Reducing the number of preventable 30-day hospital readmissions and Return to Acute care settings
(RTAs) is a top national priority. Reasons are multifold, but in their experience, TeleHealth Solution physicians have found that about 68 percent of readmissions shouldn’t be considered medically necessary. Other reasons include rising costs and patients’ increased risk of complication, especially for those in the geriatric population.
Skilled nursing facilities (SNFs) are one of the most significant points of initiation for 30-day hospital readmissions and RTAs, where 25 percent of patients nationwide are readmitted within 30 days. In order to address problems associated with readmissions, it is important to examine the reasons they occur.
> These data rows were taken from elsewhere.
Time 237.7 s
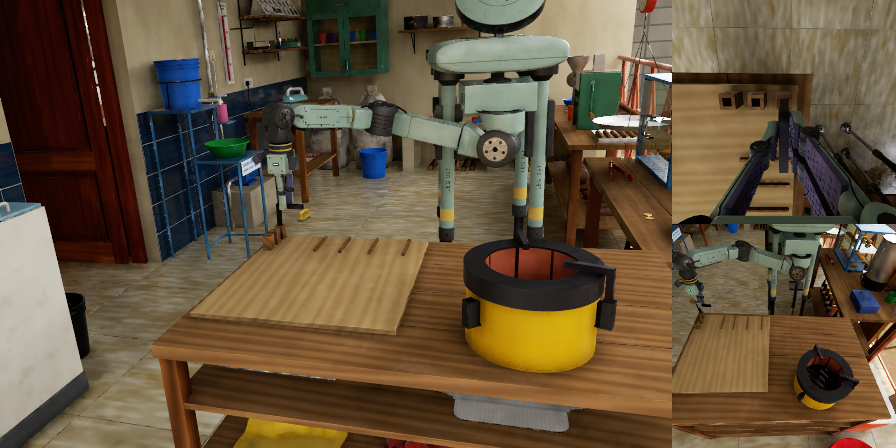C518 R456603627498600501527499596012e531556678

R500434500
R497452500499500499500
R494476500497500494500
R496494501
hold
SNF Readmissions: Root Causes
A 2016 study examined SNF readmission rates using the Improving Medicare Post-Acute Care Transformation (IMPACT) Act model of quality improvement. The study, “Root Cause Analyses of Transfers of Skilled Nursing Facility Patients to Acute Hospitals: Lessons Learned for Reducing Unnecessary Hospitalizations,” was published in a 2016 issue of JAMDA, the official journal of AMDA - The Society for Post-Acute and Long-Term Care Medicine. Staff at participating SNFs conducted root-cause analyses of each readmission to determine causes, preventability, and organizational issues that exacerbated the need for RTA.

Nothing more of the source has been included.